If you need to guarantee that your replication filters operate consistently regardless of the binary logging format, particularly if you are using mixed binary logging format (binlog_format=MIXED), use only table-level replication filtering options, and do not use database-level replication filtering options. Also, do not use multi-table DML statements that update both filtered-in and filtered-out tables.

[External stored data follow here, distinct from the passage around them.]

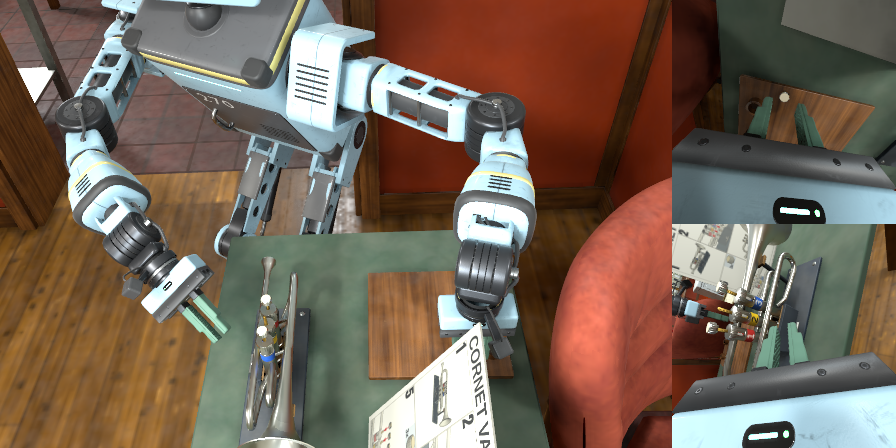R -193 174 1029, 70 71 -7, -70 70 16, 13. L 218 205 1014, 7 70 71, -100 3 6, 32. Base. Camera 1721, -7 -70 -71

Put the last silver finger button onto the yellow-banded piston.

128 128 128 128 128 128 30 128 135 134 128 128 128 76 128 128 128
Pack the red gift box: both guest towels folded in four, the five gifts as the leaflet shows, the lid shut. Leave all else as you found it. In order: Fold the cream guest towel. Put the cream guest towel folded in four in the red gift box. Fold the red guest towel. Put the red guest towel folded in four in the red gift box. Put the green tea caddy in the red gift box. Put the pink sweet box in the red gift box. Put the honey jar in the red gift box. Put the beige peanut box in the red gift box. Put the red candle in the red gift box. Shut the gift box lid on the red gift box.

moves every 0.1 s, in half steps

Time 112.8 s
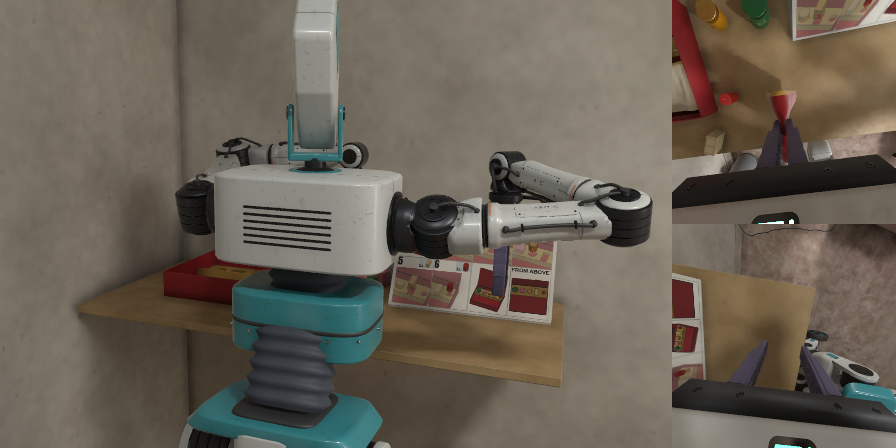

If you need to use a combination of database-level and table-level replication filters, and want these to operate as consistently as possible, choose one of the following strategies:

  1. If you use row-based binary logging format (binlog_format=ROW), for DDL statements, rely on the USE statement to set the database and do not specify the database name. You can consider changing to row-based binary logging format for improved consistency with replication filtering. See Section 5.4.4.2, “Setting The Binary Log Format” for the conditions that apply to changing the binary logging format.

  2. If you use statement-based or mixed binary logging format (binlog_format=STATEMENT or MIXED), for both DML and DDL statements, rely on the USE statement and do not use the database name. Also, do not use multi-table DML statements that update both filtered-in and filtered-out tables.

Example 16.7 A --replicate-ignore-db option and a --replicate-do-table option

On the source, the following statements are issued:

USE db1;
CREATE TABLE t2 LIKE t1;
INSERT INTO db2.t3 VALUES (1);

The replica has the following replication filtering options set:

replicate-ignore-db = db1
replicate-do-table = db2.t3

The DDL statement CREATE TABLE creates the table in db1, as specified by the preceding USE statement. The replica filters out this statement according to its --replicate-ignore-db = db1 option, because db1 is the current database. This result is the same whatever the binary logging format is on the source. However, the result of the DML INSERT statement is different depending on the binary logging format:

  • If row-based binary logging format is in use on the source (binlog_format=ROW), the replica evaluates the INSERT operation using the database where the table exists, which is named as db2. The database-level option --replicate-ignore-db = db1, which is evaluated first, therefore does not apply. The table-level option --replicate-do-table = db2.t3 does apply, so the replica applies the change to table t3.

  • If statement-based binary logging format is in use on the source (binlog_format=STATEMENT), the replica evaluates the INSERT operation using the default database, which was set by the USE statement to db1 and has not been changed. According to its database-level --replicate-ignore-db = db1 option, it therefore ignores the operation and does not apply the change to table t3. The table-level option --replicate-do-table = db2.t3 is not checked, because the statement already matched a database-level option and was ignored.

If the --replicate-ignore-db = db1 option on the replica is necessary, and the use of statement-based (or mixed) binary logging format on the source is also necessary, the results can be made consistent by omitting the database name from the INSERT statement and relying on a USE statement instead, as follows:

USE db1;
CREATE TABLE t2 LIKE t1;
USE db2;
INSERT INTO t3 VALUES (1);

In this case, the replica always evaluates the INSERT statement based on the database db2. Whether the operation is logged in statement-based or row-based binary format, the results remain the same.